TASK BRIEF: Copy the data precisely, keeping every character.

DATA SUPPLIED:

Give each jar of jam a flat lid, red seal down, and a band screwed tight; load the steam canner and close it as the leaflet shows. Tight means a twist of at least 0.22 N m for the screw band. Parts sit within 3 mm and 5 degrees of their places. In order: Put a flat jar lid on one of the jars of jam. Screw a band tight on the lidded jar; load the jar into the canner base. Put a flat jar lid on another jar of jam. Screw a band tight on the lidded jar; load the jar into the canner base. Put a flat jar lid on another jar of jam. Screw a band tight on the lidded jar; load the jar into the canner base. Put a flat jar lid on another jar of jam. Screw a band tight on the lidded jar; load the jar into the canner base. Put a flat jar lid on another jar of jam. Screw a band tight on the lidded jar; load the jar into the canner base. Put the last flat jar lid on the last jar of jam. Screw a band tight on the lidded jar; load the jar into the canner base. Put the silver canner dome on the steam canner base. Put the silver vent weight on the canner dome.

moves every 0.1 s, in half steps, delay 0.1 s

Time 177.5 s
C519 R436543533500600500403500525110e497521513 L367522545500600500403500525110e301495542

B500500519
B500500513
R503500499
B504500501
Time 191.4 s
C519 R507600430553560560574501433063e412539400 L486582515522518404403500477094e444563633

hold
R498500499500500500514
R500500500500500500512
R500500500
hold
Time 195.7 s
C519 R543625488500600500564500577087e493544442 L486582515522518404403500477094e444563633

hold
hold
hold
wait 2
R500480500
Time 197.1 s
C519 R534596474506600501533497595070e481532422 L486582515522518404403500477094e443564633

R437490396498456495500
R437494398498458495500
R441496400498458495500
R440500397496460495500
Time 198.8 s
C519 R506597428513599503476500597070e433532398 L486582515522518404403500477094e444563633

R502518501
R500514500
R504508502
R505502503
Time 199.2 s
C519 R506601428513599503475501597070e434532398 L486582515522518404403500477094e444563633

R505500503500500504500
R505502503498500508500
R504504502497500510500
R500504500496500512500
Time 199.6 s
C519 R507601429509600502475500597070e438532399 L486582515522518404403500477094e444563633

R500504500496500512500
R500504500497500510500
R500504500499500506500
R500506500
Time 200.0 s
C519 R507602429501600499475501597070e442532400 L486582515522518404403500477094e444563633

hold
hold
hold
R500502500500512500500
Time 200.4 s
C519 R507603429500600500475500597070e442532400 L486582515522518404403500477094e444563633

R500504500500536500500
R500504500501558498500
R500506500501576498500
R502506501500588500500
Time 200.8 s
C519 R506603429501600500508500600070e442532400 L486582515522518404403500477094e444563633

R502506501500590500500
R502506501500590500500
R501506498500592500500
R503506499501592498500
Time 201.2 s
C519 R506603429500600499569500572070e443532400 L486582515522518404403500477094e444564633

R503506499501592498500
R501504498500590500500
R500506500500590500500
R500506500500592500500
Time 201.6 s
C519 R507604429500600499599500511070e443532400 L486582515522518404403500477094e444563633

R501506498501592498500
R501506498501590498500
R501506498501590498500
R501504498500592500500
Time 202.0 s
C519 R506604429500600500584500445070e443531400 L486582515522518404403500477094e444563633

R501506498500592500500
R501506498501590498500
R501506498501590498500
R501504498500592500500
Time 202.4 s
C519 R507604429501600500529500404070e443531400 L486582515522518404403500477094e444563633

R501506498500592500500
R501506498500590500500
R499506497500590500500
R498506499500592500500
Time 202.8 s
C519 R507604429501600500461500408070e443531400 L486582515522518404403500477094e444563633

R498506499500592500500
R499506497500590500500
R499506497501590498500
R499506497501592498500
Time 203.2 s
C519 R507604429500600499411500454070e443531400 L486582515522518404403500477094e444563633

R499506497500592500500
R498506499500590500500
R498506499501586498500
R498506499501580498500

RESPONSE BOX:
Give each jar of jam a flat lid, red seal down, and a band screwed tight; load the steam canner and close it as the leaflet shows. Tight means a twist of at least 0.22 N m for the screw band. Parts sit within 3 mm and 5 degrees of their places. In order: Put a flat jar lid on one of the jars of jam. Screw a band tight on the lidded jar; load the jar into the canner base. Put a flat jar lid on another jar of jam. Screw a band tight on the lidded jar; load the jar into the canner base. Put a flat jar lid on another jar of jam. Screw a band tight on the lidded jar; load the jar into the canner base. Put a flat jar lid on another jar of jam. Screw a band tight on the lidded jar; load the jar into the canner base. Put a flat jar lid on another jar of jam. Screw a band tight on the lidded jar; load the jar into the canner base. Put the last flat jar lid on the last jar of jam. Screw a band tight on the lidded jar; load the jar into the canner base. Put the silver canner dome on the steam canner base. Put the silver vent weight on the canner dome.

moves every 0.1 s, in half steps, delay 0.1 s

Time 177.5 s
C519 R436543533500600500403500525110e497521513 L367522545500600500403500525110e301495542

B500500519
B500500513
R503500499
B504500501
Time 191.4 s
C519 R507600430553560560574501433063e412539400 L486582515522518404403500477094e444563633

hold
R498500499500500500514
R500500500500500500512
R500500500
hold
Time 195.7 s
C519 R543625488500600500564500577087e493544442 L486582515522518404403500477094e444563633

hold
hold
hold
wait 2
R500480500
Time 197.1 s
C519 R534596474506600501533497595070e481532422 L486582515522518404403500477094e443564633

R437490396498456495500
R437494398498458495500
R441496400498458495500
R440500397496460495500
Time 198.8 s
C519 R506597428513599503476500597070e433532398 L486582515522518404403500477094e444563633

R502518501
R500514500
R504508502
R505502503
Time 199.2 s
C519 R506601428513599503475501597070e434532398 L486582515522518404403500477094e444563633

R505500503500500504500
R505502503498500508500
R504504502497500510500
R500504500496500512500
Time 199.6 s
C519 R507601429509600502475500597070e438532399 L486582515522518404403500477094e444563633

R500504500496500512500
R500504500497500510500
R500504500499500506500
R500506500
Time 200.0 s
C519 R507602429501600499475501597070e442532400 L486582515522518404403500477094e444563633

hold
hold
hold
R500502500500512500500
Time 200.4 s
C519 R507603429500600500475500597070e442532400 L486582515522518404403500477094e444563633

R500504500500536500500
R500504500501558498500
R500506500501576498500
R502506501500588500500
Time 200.8 s
C519 R506603429501600500508500600070e442532400 L486582515522518404403500477094e444563633

R502506501500590500500
R502506501500590500500
R501506498500592500500
R503506499501592498500
Time 201.2 s
C519 R506603429500600499569500572070e443532400 L486582515522518404403500477094e444564633

R503506499501592498500
R501504498500590500500
R500506500500590500500
R500506500500592500500
Time 201.6 s
C519 R507604429500600499599500511070e443532400 L486582515522518404403500477094e444563633

R501506498501592498500
R501506498501590498500
R501506498501590498500
R501504498500592500500
Time 202.0 s
C519 R506604429500600500584500445070e443531400 L486582515522518404403500477094e444563633

R501506498500592500500
R501506498501590498500
R501506498501590498500
R501504498500592500500
Time 202.4 s
C519 R507604429501600500529500404070e443531400 L486582515522518404403500477094e444563633

R501506498500592500500
R501506498500590500500
R499506497500590500500
R498506499500592500500
Time 202.8 s
C519 R507604429501600500461500408070e443531400 L486582515522518404403500477094e444563633

R498506499500592500500
R499506497500590500500
R499506497501590498500
R499506497501592498500
Time 203.2 s
C519 R507604429500600499411500454070e443531400 L486582515522518404403500477094e444563633

R499506497500592500500
R498506499500590500500
R498506499501586498500
R498506499501580498500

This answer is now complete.